Step 7: File Upload Streaming
Streaming uploads are where you really feel the power. Instead of buffering an entire file in memory before writing it to disc, you pipe the request body straight to the filesystem whilst computing a hash along the way.
import { createWriteStream } from 'node:fs';
import { pipeline } from 'node:stream/promises';
import { createHash } from 'node:crypto';
app.post('/upload', async (req, res) => {
const filename = req.headers['x-filename'] as string;
const fileStream = createWriteStream(`./uploads/${filename}`);
const hashStream = createHash('sha256');
hashStream.setEncoding('hex');
await pipeline(req, async function* (source) {
for await (const chunk of source) {
hashStream.update(chunk);
yield chunk;
}
}, fileStream);
hashStream.end();
const hash = hashStream.read();
res.json({ filename, hash });
});
This approach means you can handle multi-gigabyte uploads without your memory usage budging. The async generator in the middle of the pipeline is a neat trick for tapping into the data flow without disrupting it.

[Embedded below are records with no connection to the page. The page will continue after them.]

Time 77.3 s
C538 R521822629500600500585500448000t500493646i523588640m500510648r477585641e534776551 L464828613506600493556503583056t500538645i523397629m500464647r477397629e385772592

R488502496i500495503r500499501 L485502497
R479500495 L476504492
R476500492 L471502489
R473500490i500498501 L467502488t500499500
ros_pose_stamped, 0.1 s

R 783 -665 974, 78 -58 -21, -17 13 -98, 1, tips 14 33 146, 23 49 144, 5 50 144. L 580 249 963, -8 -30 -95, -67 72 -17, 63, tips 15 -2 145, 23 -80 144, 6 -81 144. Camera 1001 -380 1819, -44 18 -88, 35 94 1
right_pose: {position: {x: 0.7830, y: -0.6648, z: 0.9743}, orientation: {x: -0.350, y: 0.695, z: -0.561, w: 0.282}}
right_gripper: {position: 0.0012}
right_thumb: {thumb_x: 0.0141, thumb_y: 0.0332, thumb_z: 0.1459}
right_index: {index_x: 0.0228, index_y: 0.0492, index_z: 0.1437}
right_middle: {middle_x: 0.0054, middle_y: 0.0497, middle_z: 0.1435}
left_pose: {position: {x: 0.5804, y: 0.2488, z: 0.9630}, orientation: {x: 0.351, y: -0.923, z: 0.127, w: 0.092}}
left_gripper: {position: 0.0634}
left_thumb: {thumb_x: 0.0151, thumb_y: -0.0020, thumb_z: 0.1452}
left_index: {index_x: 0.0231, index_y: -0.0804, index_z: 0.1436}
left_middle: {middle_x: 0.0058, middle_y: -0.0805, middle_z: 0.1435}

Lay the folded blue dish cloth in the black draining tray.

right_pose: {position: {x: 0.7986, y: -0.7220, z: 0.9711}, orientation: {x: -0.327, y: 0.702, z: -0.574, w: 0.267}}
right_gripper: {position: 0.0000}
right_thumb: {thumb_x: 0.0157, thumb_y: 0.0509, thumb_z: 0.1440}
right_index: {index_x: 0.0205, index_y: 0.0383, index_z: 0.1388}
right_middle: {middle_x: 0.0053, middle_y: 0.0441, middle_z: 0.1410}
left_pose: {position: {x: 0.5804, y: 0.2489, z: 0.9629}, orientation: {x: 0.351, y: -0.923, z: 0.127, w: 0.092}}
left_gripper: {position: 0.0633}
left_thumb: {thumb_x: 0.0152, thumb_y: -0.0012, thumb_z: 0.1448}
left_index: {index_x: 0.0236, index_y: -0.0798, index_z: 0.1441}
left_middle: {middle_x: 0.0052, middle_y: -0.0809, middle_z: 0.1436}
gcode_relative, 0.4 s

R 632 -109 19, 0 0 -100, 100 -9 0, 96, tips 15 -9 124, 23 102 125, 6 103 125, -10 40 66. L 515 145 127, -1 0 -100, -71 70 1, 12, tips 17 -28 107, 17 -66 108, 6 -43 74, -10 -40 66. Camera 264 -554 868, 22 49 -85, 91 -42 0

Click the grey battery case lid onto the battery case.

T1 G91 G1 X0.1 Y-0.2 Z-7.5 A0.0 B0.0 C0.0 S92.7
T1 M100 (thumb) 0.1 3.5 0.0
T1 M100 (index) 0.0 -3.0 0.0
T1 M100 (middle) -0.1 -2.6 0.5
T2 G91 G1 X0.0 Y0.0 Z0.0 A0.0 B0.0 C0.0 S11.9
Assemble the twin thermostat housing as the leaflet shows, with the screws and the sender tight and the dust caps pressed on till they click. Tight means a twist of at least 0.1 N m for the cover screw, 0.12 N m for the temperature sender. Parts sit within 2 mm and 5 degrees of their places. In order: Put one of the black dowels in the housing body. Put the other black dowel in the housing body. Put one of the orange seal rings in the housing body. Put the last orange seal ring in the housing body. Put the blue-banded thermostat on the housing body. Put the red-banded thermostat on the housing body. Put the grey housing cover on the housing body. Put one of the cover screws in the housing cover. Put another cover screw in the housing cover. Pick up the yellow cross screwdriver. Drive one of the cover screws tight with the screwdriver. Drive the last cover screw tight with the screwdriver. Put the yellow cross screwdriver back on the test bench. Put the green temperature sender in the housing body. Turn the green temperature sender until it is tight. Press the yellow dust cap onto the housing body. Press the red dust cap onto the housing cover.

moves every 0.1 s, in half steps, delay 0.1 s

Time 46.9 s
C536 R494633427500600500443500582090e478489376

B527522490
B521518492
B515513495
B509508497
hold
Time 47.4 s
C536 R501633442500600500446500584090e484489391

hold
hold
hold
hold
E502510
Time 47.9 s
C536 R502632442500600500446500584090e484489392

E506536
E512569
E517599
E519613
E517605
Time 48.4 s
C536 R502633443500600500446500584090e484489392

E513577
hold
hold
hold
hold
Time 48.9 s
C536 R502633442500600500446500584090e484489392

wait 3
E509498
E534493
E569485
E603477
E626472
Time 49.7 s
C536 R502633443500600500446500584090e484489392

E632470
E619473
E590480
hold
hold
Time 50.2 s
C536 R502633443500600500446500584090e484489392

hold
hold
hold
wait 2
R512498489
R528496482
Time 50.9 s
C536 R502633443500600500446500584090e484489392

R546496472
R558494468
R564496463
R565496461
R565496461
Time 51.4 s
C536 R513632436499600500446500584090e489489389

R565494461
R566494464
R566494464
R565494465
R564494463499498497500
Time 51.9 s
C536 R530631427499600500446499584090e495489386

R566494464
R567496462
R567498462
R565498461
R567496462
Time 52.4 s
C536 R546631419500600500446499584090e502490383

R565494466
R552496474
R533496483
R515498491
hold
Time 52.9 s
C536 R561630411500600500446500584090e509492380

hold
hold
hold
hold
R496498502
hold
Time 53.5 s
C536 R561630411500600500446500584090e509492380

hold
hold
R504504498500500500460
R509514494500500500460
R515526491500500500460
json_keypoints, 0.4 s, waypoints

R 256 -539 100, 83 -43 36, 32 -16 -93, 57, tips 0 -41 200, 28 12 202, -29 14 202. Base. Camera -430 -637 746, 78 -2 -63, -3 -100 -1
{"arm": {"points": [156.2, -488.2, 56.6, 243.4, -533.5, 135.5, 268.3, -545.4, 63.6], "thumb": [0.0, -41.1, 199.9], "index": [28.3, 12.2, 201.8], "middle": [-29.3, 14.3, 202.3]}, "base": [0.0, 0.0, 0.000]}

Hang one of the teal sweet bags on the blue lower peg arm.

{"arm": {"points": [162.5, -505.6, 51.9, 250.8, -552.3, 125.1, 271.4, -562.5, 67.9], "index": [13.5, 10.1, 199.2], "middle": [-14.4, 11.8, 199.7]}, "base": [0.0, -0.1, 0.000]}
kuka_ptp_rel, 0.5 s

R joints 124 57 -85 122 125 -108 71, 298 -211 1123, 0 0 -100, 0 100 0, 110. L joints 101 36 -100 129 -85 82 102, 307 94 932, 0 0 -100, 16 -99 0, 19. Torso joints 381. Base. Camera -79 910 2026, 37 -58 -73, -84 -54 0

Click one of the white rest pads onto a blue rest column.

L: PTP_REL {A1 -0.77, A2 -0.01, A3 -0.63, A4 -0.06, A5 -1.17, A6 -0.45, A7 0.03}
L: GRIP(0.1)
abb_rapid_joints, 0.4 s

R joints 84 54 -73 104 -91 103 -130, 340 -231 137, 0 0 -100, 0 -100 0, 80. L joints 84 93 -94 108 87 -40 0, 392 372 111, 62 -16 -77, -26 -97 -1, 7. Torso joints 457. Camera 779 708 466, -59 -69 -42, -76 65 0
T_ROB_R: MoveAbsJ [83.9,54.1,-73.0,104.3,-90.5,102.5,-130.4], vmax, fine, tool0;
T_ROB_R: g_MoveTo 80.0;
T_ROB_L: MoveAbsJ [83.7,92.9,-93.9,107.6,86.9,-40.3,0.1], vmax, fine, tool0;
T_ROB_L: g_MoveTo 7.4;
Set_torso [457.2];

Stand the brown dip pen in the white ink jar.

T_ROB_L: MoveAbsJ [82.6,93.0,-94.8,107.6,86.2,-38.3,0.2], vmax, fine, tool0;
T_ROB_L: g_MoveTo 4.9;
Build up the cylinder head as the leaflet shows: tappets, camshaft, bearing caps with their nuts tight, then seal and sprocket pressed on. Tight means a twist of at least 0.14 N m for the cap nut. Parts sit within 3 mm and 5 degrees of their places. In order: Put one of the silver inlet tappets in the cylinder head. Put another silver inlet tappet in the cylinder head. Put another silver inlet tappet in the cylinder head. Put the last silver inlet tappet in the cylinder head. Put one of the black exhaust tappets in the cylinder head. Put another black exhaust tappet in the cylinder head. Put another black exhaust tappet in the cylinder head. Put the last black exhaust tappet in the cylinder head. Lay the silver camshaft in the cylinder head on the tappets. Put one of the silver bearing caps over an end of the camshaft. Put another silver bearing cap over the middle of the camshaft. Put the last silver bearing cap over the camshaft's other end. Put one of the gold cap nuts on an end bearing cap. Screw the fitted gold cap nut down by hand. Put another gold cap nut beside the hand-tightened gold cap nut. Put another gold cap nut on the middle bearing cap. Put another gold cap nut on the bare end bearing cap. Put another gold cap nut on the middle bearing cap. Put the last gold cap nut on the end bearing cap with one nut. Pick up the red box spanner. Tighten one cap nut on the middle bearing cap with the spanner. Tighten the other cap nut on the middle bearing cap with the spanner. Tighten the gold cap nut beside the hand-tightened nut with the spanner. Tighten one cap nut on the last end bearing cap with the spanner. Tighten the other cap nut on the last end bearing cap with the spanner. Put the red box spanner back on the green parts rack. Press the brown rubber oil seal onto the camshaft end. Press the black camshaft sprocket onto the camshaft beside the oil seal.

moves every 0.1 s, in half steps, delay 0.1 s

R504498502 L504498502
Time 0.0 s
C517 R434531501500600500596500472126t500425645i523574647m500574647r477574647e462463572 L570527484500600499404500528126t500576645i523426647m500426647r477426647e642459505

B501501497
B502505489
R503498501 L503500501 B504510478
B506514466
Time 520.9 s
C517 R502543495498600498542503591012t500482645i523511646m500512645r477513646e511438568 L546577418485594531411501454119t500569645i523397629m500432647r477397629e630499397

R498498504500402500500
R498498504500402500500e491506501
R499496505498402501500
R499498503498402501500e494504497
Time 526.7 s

Step 8: Processing Large Files
The classic scenario. You’ve got a CSV with a million rows and someone needs it processed by end of day. readline combined with a read stream makes this almost trivially easy.
import { createReadStream } from 'node:fs';
import { createInterface } from 'node:readline';
async function processLargeCSV(path: string): Promise<void> {
const fileStream = createReadStream(path);
const rl = createInterface({
input: fileStream,
crlfDelay: Infinity,
});
let lineNumber = 0;
for await (const line of rl) {
lineNumber++;
if (lineNumber === 1) continue;
const [id, name, email] = line.split(',');
await processUser({ id, name, email });
if (lineNumber % 10000 === 0) {
console.log(`Processed ${lineNumber} lines`);
}
}
}
Memory stays flat regardless of file size. You could process a 50GB CSV on a machine with 512MB of RAM and it wouldn’t even blink. That’s the whole promise of streams, and here it actually delivers.

The Result
- Memory-efficient data processing
- Handle files larger than available RAM
- Real-time data streaming
- Proper backpressure handling
- Composable stream pipelines
What I’d Do Differently
Add proper error handling to streams from the start. Stream errors are easy to miss and can leave connections hanging indefinitely. Always handle the error event. I’ve been bitten by this more times than I care to admit, and every single time I think “right, this is the last time I forget.” It never is.
Streams feel like overkill until you try to export a million records and crash your server. Then they feel like the only sane option.